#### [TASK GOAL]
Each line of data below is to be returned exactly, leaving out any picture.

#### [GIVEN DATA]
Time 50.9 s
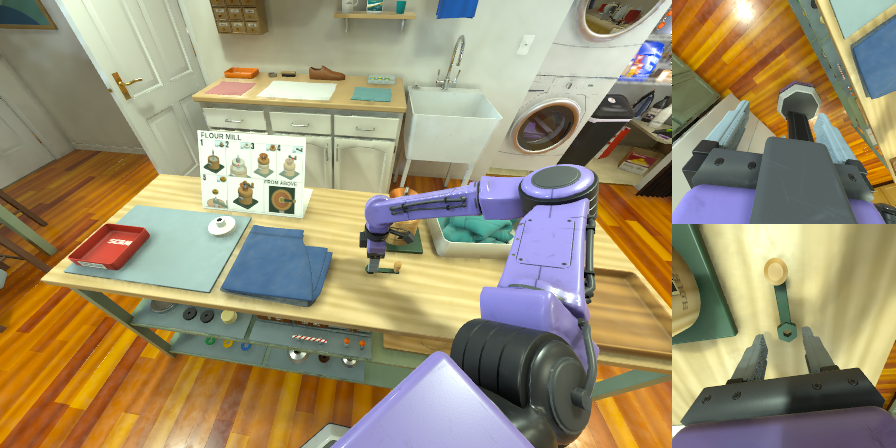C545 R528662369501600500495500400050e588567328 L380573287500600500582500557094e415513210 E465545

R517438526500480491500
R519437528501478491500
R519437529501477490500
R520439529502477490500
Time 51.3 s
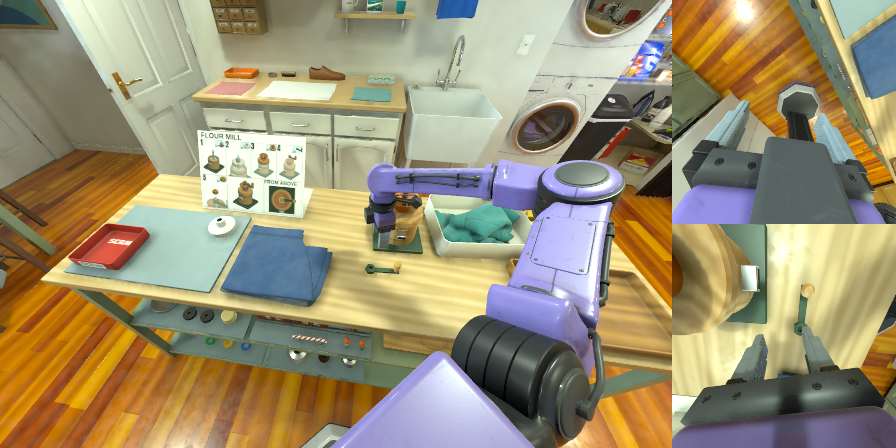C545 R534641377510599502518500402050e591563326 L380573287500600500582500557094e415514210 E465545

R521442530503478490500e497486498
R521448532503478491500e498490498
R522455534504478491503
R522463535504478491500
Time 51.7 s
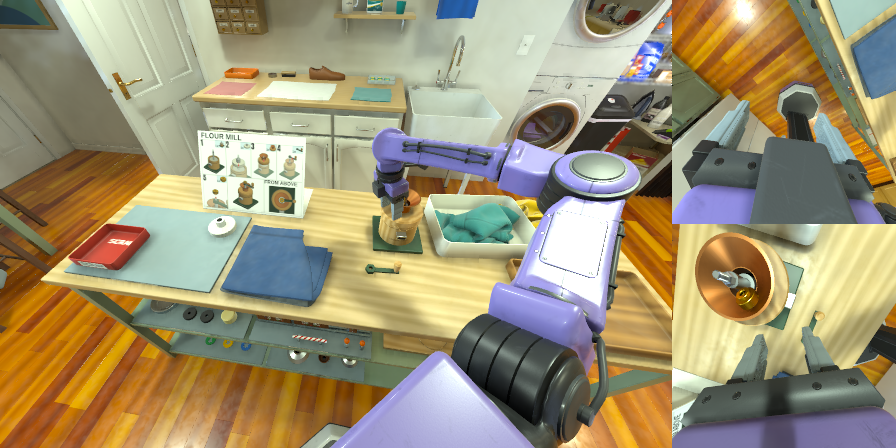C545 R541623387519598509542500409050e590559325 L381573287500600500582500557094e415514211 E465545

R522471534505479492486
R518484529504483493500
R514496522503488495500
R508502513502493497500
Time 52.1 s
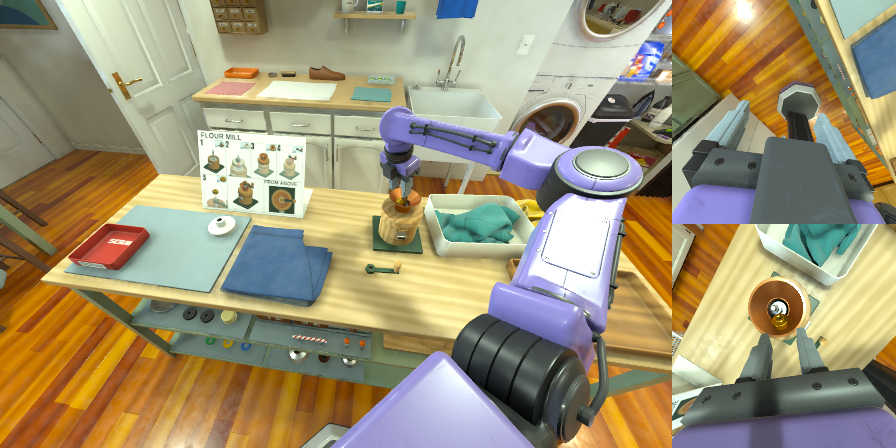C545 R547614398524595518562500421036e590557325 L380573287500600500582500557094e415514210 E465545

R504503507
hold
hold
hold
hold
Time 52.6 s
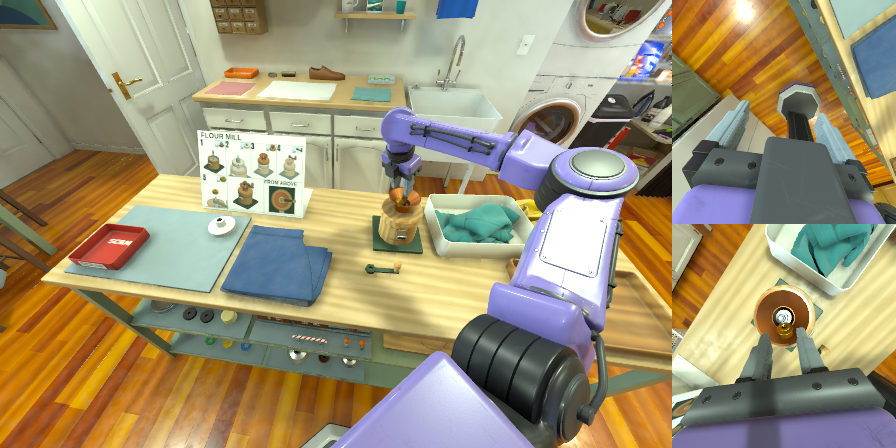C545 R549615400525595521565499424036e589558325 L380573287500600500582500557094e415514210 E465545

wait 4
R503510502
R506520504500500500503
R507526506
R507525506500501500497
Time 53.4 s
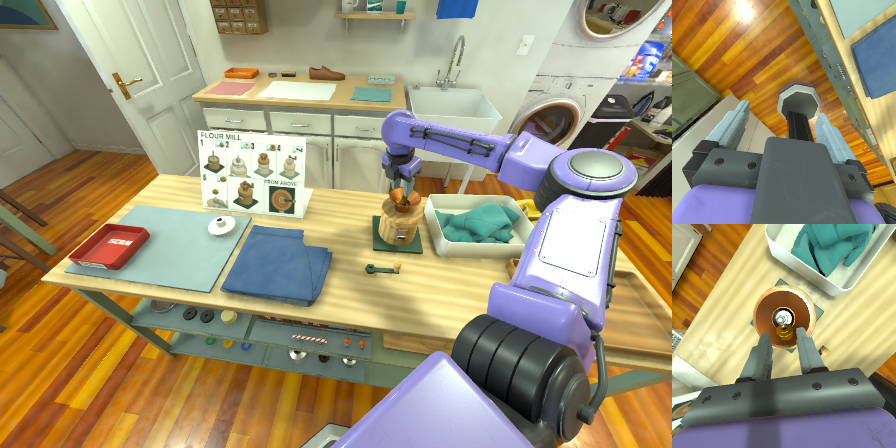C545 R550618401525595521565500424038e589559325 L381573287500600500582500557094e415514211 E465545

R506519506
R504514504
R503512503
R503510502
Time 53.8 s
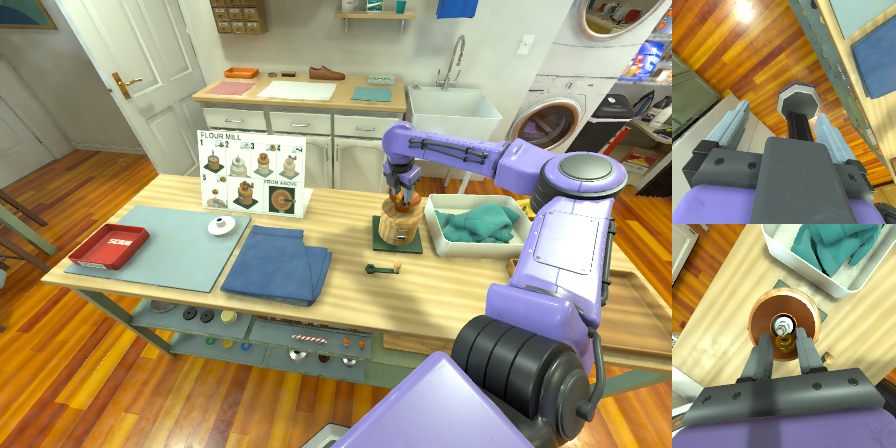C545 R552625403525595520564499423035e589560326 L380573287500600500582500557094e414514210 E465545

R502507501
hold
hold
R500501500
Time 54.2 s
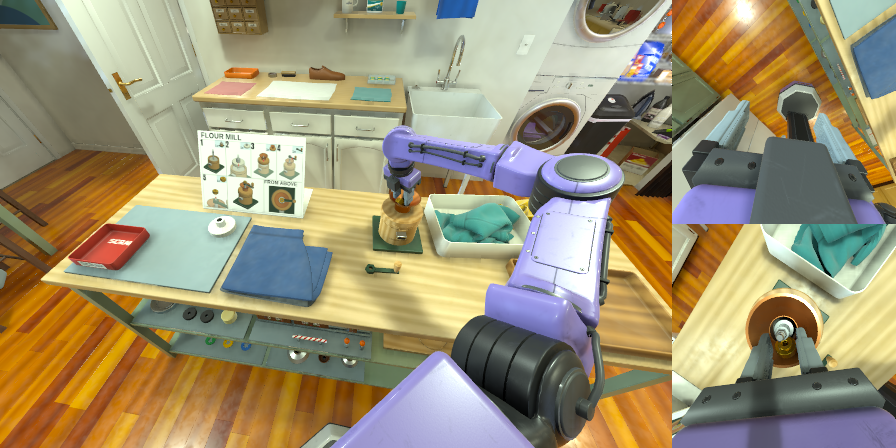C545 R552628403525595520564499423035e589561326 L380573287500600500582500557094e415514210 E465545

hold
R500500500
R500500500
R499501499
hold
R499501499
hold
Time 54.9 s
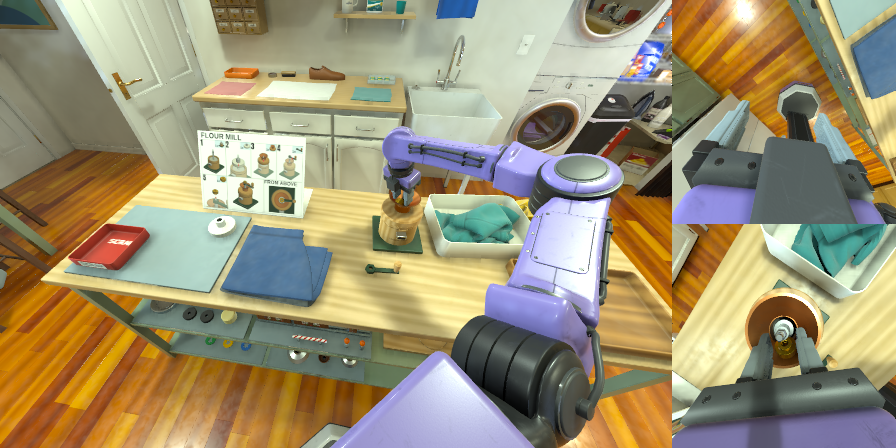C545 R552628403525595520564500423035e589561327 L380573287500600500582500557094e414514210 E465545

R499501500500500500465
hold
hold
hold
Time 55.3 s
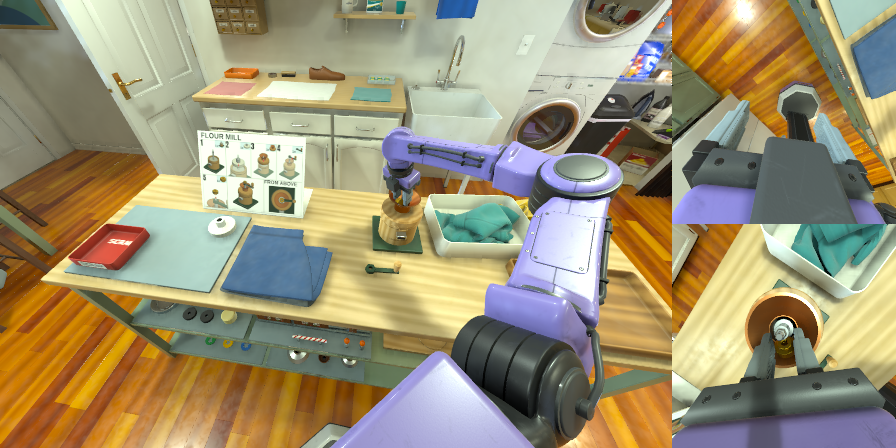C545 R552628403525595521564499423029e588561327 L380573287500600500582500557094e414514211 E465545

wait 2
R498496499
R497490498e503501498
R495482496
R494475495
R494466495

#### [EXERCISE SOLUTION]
Time 50.9 s
C545 R528662369501600500495500400050e588567328 L380573287500600500582500557094e415513210 E465545

R517438526500480491500
R519437528501478491500
R519437529501477490500
R520439529502477490500
Time 51.3 s
C545 R534641377510599502518500402050e591563326 L380573287500600500582500557094e415514210 E465545

R521442530503478490500e497486498
R521448532503478491500e498490498
R522455534504478491503
R522463535504478491500
Time 51.7 s
C545 R541623387519598509542500409050e590559325 L381573287500600500582500557094e415514211 E465545

R522471534505479492486
R518484529504483493500
R514496522503488495500
R508502513502493497500
Time 52.1 s
C545 R547614398524595518562500421036e590557325 L380573287500600500582500557094e415514210 E465545

R504503507
hold
hold
hold
hold
Time 52.6 s
C545 R549615400525595521565499424036e589558325 L380573287500600500582500557094e415514210 E465545

wait 4
R503510502
R506520504500500500503
R507526506
R507525506500501500497
Time 53.4 s
C545 R550618401525595521565500424038e589559325 L381573287500600500582500557094e415514211 E465545

R506519506
R504514504
R503512503
R503510502
Time 53.8 s
C545 R552625403525595520564499423035e589560326 L380573287500600500582500557094e414514210 E465545

R502507501
hold
hold
R500501500
Time 54.2 s
C545 R552628403525595520564499423035e589561326 L380573287500600500582500557094e415514210 E465545

hold
R500500500
R500500500
R499501499
hold
R499501499
hold
Time 54.9 s
C545 R552628403525595520564500423035e589561327 L380573287500600500582500557094e414514210 E465545

R499501500500500500465
hold
hold
hold
Time 55.3 s
C545 R552628403525595521564499423029e588561327 L380573287500600500582500557094e414514211 E465545

wait 2
R498496499
R497490498e503501498
R495482496
R494475495
R494466495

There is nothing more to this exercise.